Pulling latex gloves from a box she prepped, ready to assist as she had so many
times before.

 “You don’t need those, just
want to show you one thing then you are out of here.”

 “Gunderson, if I’d known I
would have stayed home,” she moaned.  “Publicity?”

 “Of course, TV, radio,
interviews, wearing his generalissimo uniform. Yep, he’s out hunting the wolves
right now.”

 “If you turned out the lights
Gunderson couldn’t find his own dick.”

 Izanagi giggled when she said
dick. “That may be true, so look at what I have to show you.”

 Izanagi turned to Alan’s
corpse and elongated the neck by grabbing a fistful of hair, much the way his
killer had done, and rotating the head back so that the neck bowed.  “Tell
me what you see, Arabella,” he instructed.

 She bent in and examined the
neck; a quick glance told her the story: the carotid had been punctured by two
long canines.  Most interesting was the surrounding damage; whoever had
done this had chewed on the necks. Without saying anything Arabella turned to
the other body.  “Her?” she questioned. 

 “The same, although not quite
as savage; probably somewhat sated by the time he got to her,” he replied,
“Would you like to see?”

 “Please, she will want to
know.”

 Izanagi repeated the
procedure using Joyce’s ponytail for leverage. Again, Arabella’s inspection was
brief.  She stood looking at the two bodies.  Izanagi, apparently
unconcerned, said, “Would you like some lunch?” 

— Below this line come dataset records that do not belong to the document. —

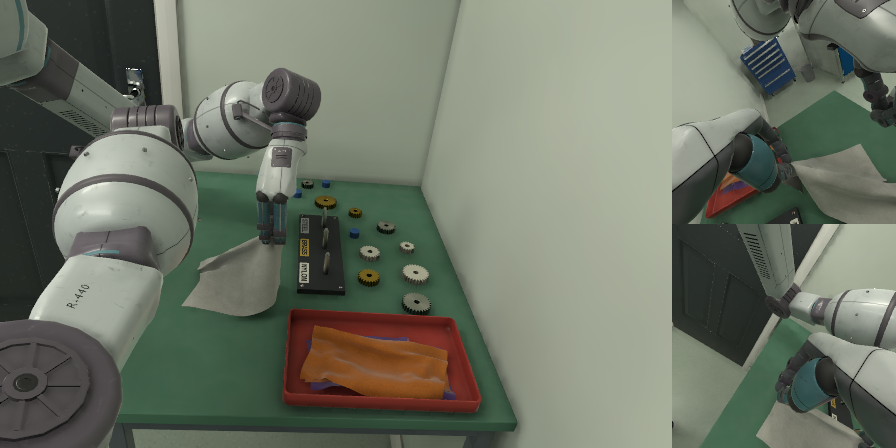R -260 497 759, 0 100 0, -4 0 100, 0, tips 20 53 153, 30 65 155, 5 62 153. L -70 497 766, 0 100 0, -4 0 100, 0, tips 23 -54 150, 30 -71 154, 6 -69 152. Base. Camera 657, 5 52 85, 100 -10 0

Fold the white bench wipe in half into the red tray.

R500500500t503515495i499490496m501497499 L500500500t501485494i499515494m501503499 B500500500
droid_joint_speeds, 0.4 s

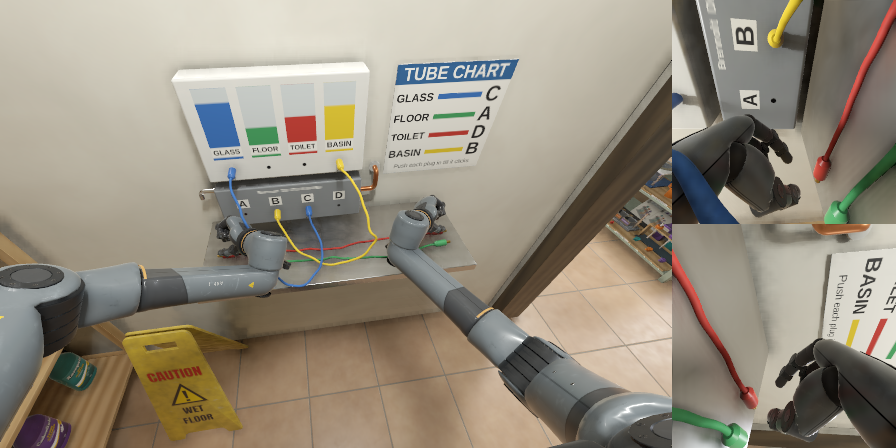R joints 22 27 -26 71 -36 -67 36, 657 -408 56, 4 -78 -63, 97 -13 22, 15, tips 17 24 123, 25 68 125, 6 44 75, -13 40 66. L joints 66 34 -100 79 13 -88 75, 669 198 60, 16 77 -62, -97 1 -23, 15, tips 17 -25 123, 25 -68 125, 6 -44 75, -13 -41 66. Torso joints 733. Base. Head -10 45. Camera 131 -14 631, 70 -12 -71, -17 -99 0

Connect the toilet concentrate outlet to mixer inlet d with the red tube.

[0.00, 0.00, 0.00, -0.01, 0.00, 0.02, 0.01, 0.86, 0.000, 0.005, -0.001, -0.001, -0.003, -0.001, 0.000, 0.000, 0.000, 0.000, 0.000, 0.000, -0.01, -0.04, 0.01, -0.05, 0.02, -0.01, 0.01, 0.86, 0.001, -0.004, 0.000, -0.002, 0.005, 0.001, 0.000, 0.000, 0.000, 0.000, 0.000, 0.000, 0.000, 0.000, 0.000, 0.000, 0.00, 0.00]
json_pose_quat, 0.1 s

 “Thank you,” she replied,
“I’m famished.”

 From a small refrigerator
Izanagi retrieved a bento box and, looking at Arabella, held up one finger then
two.

 “Two please,” she replied.

 They sat at the desk, he
delicately feeding himself tuna sashimi with rice and vegetables while she
demurely sucked blood out of the bag through the straw he’d thoughtfully
provided.  “That thing really cost over a thousand dollars?” he asked,
pointing his chopsticks at her bag.

 “Yes, isn’t it marvelous.”

 “What specimens will you
need?” he asked.

 “Some heart tissue would be
nice, a blood sample from both of them and all the blood you can spare, if you
have any,” she replied starting in on the second bag.

 “Have you been feeding? 
You look a little pale, which for you is not a good thing.”

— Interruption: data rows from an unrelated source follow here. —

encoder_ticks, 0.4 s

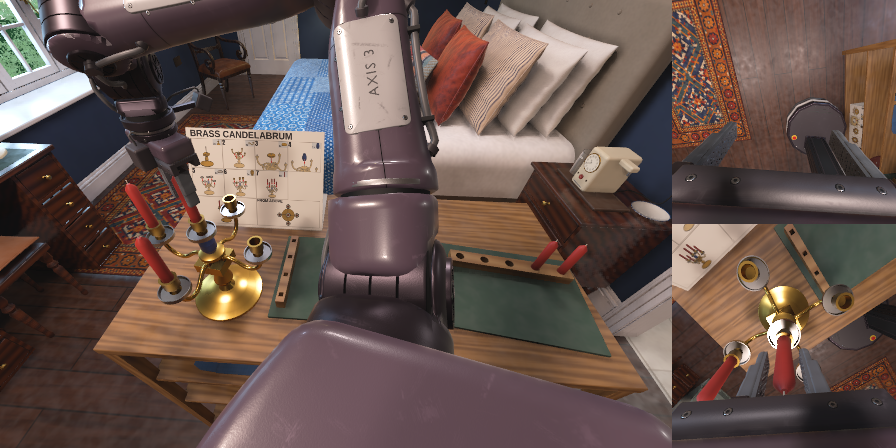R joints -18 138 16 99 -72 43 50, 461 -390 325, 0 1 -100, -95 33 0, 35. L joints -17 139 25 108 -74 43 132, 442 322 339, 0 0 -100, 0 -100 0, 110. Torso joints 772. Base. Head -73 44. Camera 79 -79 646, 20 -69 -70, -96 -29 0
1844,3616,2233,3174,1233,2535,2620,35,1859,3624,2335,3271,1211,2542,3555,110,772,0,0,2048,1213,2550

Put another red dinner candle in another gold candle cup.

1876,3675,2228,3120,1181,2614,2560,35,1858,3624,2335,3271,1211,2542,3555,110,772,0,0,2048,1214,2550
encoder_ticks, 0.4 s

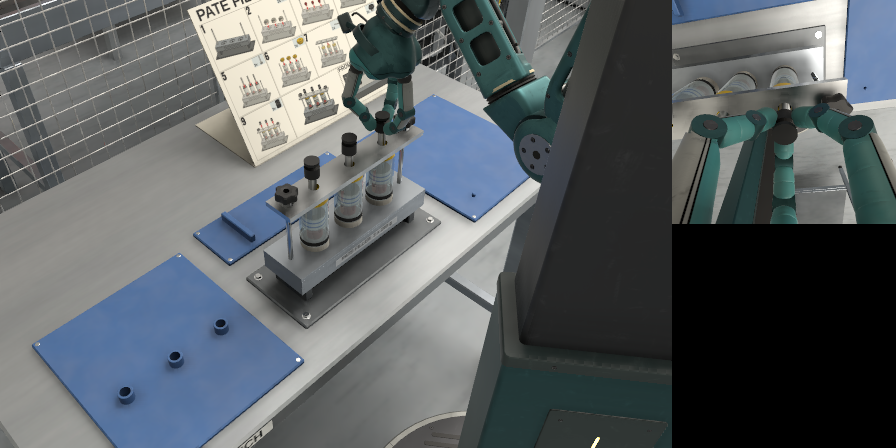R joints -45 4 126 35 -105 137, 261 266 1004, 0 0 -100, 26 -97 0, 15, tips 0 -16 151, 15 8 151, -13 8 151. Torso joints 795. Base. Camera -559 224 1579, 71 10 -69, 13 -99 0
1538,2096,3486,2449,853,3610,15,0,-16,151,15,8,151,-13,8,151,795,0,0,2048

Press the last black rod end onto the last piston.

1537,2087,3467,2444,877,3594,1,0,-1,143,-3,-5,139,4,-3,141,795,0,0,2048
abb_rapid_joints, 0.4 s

 “No, I’ve been in the lab
pretty much round the clock.  The only reason I took this job was to see
you.  I’m not taking any private work at the moment.”

 “Anything promising? 
Should I come down and give you a hand?”

 “You know how it goes. 
Whenever I think I’m getting somewhere, I’m unable to replicate the
results.  I think I’m onto something at a cellular level but it doesn’t
translate to a complex organism.”

 “When I got your message I
scrounged all the fresh blood I could, it’s in the fridge next to the
meatloaf.”

 “Thank you,” she said, a rare
smile on her face, “Your professional opinion please, what do you think caused
this?”

 “Not an animal, messy but not
messy enough” he replied.

 “Mechanical device?” she
asked, methodically eliminating possibilities.

 Going to Alan’s table he
gently twisted the neck to highlight the ravaged neck and artery.  “You
know those big forks people get out when they want to carve the turkey,
something like that, think a giant sewing machine with a big two tined fork
jabbing away with plenty of ripping and tearing.”